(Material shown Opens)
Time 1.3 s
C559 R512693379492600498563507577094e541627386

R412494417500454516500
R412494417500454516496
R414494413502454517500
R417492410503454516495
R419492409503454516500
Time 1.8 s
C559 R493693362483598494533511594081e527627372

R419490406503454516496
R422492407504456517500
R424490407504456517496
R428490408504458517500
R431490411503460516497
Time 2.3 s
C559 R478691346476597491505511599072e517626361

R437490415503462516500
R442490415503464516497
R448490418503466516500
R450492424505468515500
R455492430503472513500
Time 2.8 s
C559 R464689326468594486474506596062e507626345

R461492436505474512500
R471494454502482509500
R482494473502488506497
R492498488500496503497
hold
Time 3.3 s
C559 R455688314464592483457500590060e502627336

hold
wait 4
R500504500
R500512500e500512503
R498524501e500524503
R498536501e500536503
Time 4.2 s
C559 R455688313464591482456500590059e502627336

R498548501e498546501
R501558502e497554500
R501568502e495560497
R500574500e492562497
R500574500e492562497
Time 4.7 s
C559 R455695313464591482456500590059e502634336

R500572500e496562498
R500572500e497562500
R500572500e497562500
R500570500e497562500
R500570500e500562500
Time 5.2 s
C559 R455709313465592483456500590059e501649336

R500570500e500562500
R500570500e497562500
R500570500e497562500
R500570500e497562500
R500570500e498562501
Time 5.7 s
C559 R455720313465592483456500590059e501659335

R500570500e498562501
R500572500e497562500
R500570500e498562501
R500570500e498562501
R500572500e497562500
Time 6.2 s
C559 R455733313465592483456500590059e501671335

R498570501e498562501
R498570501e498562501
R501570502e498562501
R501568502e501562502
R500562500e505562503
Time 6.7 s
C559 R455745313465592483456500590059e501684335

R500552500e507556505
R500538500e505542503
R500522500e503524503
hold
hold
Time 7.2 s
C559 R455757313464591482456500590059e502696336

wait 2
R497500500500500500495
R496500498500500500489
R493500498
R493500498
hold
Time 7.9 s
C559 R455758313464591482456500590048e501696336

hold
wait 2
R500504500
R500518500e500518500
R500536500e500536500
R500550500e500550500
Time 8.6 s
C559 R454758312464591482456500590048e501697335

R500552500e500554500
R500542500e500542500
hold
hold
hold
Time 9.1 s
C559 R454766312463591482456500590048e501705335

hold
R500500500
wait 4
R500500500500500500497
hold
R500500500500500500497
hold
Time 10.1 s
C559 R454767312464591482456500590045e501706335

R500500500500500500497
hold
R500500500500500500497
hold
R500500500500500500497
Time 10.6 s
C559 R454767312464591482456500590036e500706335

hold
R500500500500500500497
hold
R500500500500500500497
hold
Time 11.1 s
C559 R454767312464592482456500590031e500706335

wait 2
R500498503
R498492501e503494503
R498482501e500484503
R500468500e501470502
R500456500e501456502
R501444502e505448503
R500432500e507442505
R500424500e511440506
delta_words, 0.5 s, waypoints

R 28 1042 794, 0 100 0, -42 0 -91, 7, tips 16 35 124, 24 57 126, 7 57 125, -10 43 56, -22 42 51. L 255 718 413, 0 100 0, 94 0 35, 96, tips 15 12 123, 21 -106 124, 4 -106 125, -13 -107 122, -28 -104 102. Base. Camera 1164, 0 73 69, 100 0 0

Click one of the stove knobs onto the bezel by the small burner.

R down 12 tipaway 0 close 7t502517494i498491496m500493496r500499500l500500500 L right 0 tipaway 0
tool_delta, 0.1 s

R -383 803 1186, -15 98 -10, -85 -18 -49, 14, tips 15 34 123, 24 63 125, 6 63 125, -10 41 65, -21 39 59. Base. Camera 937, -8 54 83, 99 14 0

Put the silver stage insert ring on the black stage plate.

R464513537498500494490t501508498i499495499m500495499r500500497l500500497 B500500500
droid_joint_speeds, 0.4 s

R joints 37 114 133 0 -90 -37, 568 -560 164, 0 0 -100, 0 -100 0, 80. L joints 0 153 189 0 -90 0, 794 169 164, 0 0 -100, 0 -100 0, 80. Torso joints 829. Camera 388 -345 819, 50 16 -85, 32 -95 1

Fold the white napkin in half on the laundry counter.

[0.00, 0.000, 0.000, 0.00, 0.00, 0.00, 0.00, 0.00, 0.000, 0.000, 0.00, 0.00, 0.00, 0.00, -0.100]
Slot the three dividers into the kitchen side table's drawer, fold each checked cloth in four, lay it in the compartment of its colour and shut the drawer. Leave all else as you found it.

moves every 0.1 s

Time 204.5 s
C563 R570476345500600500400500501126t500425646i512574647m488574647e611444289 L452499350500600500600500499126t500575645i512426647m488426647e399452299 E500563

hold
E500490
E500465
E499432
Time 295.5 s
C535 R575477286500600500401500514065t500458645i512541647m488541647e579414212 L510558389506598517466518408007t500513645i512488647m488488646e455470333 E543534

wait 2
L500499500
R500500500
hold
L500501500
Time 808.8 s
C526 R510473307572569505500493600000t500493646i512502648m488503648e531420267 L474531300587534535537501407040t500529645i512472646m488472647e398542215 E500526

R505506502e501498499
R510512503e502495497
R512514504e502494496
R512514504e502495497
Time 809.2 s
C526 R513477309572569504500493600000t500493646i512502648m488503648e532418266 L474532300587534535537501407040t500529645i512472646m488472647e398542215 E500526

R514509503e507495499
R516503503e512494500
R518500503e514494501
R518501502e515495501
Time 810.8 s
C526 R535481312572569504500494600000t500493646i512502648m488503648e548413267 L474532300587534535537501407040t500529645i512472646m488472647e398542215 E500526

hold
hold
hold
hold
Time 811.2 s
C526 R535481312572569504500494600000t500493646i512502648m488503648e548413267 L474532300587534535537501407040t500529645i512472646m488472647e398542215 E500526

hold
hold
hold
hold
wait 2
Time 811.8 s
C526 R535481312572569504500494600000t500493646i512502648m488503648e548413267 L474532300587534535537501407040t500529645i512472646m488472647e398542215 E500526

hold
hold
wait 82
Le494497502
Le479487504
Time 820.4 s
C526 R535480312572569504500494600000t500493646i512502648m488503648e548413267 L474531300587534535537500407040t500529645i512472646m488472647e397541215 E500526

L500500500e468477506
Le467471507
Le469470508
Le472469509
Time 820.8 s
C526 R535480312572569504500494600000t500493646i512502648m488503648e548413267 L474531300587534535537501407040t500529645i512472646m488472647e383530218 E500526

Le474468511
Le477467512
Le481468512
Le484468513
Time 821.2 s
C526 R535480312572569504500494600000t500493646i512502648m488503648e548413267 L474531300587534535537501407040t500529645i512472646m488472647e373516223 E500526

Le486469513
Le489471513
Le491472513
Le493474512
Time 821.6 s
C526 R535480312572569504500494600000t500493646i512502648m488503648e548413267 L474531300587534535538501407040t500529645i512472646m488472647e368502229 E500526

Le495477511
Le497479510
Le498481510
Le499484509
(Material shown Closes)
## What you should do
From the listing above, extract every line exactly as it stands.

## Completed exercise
Time 1.3 s
C559 R512693379492600498563507577094e541627386

R412494417500454516500
R412494417500454516496
R414494413502454517500
R417492410503454516495
R419492409503454516500
Time 1.8 s
C559 R493693362483598494533511594081e527627372

R419490406503454516496
R422492407504456517500
R424490407504456517496
R428490408504458517500
R431490411503460516497
Time 2.3 s
C559 R478691346476597491505511599072e517626361

R437490415503462516500
R442490415503464516497
R448490418503466516500
R450492424505468515500
R455492430503472513500
Time 2.8 s
C559 R464689326468594486474506596062e507626345

R461492436505474512500
R471494454502482509500
R482494473502488506497
R492498488500496503497
hold
Time 3.3 s
C559 R455688314464592483457500590060e502627336

hold
wait 4
R500504500
R500512500e500512503
R498524501e500524503
R498536501e500536503
Time 4.2 s
C559 R455688313464591482456500590059e502627336

R498548501e498546501
R501558502e497554500
R501568502e495560497
R500574500e492562497
R500574500e492562497
Time 4.7 s
C559 R455695313464591482456500590059e502634336

R500572500e496562498
R500572500e497562500
R500572500e497562500
R500570500e497562500
R500570500e500562500
Time 5.2 s
C559 R455709313465592483456500590059e501649336

R500570500e500562500
R500570500e497562500
R500570500e497562500
R500570500e497562500
R500570500e498562501
Time 5.7 s
C559 R455720313465592483456500590059e501659335

R500570500e498562501
R500572500e497562500
R500570500e498562501
R500570500e498562501
R500572500e497562500
Time 6.2 s
C559 R455733313465592483456500590059e501671335

R498570501e498562501
R498570501e498562501
R501570502e498562501
R501568502e501562502
R500562500e505562503
Time 6.7 s
C559 R455745313465592483456500590059e501684335

R500552500e507556505
R500538500e505542503
R500522500e503524503
hold
hold
Time 7.2 s
C559 R455757313464591482456500590059e502696336

wait 2
R497500500500500500495
R496500498500500500489
R493500498
R493500498
hold
Time 7.9 s
C559 R455758313464591482456500590048e501696336

hold
wait 2
R500504500
R500518500e500518500
R500536500e500536500
R500550500e500550500
Time 8.6 s
C559 R454758312464591482456500590048e501697335

R500552500e500554500
R500542500e500542500
hold
hold
hold
Time 9.1 s
C559 R454766312463591482456500590048e501705335

hold
R500500500
wait 4
R500500500500500500497
hold
R500500500500500500497
hold
Time 10.1 s
C559 R454767312464591482456500590045e501706335

R500500500500500500497
hold
R500500500500500500497
hold
R500500500500500500497
Time 10.6 s
C559 R454767312464591482456500590036e500706335

hold
R500500500500500500497
hold
R500500500500500500497
hold
Time 11.1 s
C559 R454767312464592482456500590031e500706335

wait 2
R500498503
R498492501e503494503
R498482501e500484503
R500468500e501470502
R500456500e501456502
R501444502e505448503
R500432500e507442505
R500424500e511440506
delta_words, 0.5 s, waypoints

R 28 1042 794, 0 100 0, -42 0 -91, 7, tips 16 35 124, 24 57 126, 7 57 125, -10 43 56, -22 42 51. L 255 718 413, 0 100 0, 94 0 35, 96, tips 15 12 123, 21 -106 124, 4 -106 125, -13 -107 122, -28 -104 102. Base. Camera 1164, 0 73 69, 100 0 0

Click one of the stove knobs onto the bezel by the small burner.

R down 12 tipaway 0 close 7t502517494i498491496m500493496r500499500l500500500 L right 0 tipaway 0
tool_delta, 0.1 s

R -383 803 1186, -15 98 -10, -85 -18 -49, 14, tips 15 34 123, 24 63 125, 6 63 125, -10 41 65, -21 39 59. Base. Camera 937, -8 54 83, 99 14 0

Put the silver stage insert ring on the black stage plate.

R464513537498500494490t501508498i499495499m500495499r500500497l500500497 B500500500
droid_joint_speeds, 0.4 s

R joints 37 114 133 0 -90 -37, 568 -560 164, 0 0 -100, 0 -100 0, 80. L joints 0 153 189 0 -90 0, 794 169 164, 0 0 -100, 0 -100 0, 80. Torso joints 829. Camera 388 -345 819, 50 16 -85, 32 -95 1

Fold the white napkin in half on the laundry counter.

[0.00, 0.000, 0.000, 0.00, 0.00, 0.00, 0.00, 0.00, 0.000, 0.000, 0.00, 0.00, 0.00, 0.00, -0.100]
Slot the three dividers into the kitchen side table's drawer, fold each checked cloth in four, lay it in the compartment of its colour and shut the drawer. Leave all else as you found it.

moves every 0.1 s

Time 204.5 s
C563 R570476345500600500400500501126t500425646i512574647m488574647e611444289 L452499350500600500600500499126t500575645i512426647m488426647e399452299 E500563

hold
E500490
E500465
E499432
Time 295.5 s
C535 R575477286500600500401500514065t500458645i512541647m488541647e579414212 L510558389506598517466518408007t500513645i512488647m488488646e455470333 E543534

wait 2
L500499500
R500500500
hold
L500501500
Time 808.8 s
C526 R510473307572569505500493600000t500493646i512502648m488503648e531420267 L474531300587534535537501407040t500529645i512472646m488472647e398542215 E500526

R505506502e501498499
R510512503e502495497
R512514504e502494496
R512514504e502495497
Time 809.2 s
C526 R513477309572569504500493600000t500493646i512502648m488503648e532418266 L474532300587534535537501407040t500529645i512472646m488472647e398542215 E500526

R514509503e507495499
R516503503e512494500
R518500503e514494501
R518501502e515495501
Time 810.8 s
C526 R535481312572569504500494600000t500493646i512502648m488503648e548413267 L474532300587534535537501407040t500529645i512472646m488472647e398542215 E500526

hold
hold
hold
hold
Time 811.2 s
C526 R535481312572569504500494600000t500493646i512502648m488503648e548413267 L474532300587534535537501407040t500529645i512472646m488472647e398542215 E500526

hold
hold
hold
hold
wait 2
Time 811.8 s
C526 R535481312572569504500494600000t500493646i512502648m488503648e548413267 L474532300587534535537501407040t500529645i512472646m488472647e398542215 E500526

hold
hold
wait 82
Le494497502
Le479487504
Time 820.4 s
C526 R535480312572569504500494600000t500493646i512502648m488503648e548413267 L474531300587534535537500407040t500529645i512472646m488472647e397541215 E500526

L500500500e468477506
Le467471507
Le469470508
Le472469509
Time 820.8 s
C526 R535480312572569504500494600000t500493646i512502648m488503648e548413267 L474531300587534535537501407040t500529645i512472646m488472647e383530218 E500526

Le474468511
Le477467512
Le481468512
Le484468513
Time 821.2 s
C526 R535480312572569504500494600000t500493646i512502648m488503648e548413267 L474531300587534535537501407040t500529645i512472646m488472647e373516223 E500526

Le486469513
Le489471513
Le491472513
Le493474512
Time 821.6 s
C526 R535480312572569504500494600000t500493646i512502648m488503648e548413267 L474531300587534535538501407040t500529645i512472646m488472647e368502229 E500526

Le495477511
Le497479510
Le498481510
Le499484509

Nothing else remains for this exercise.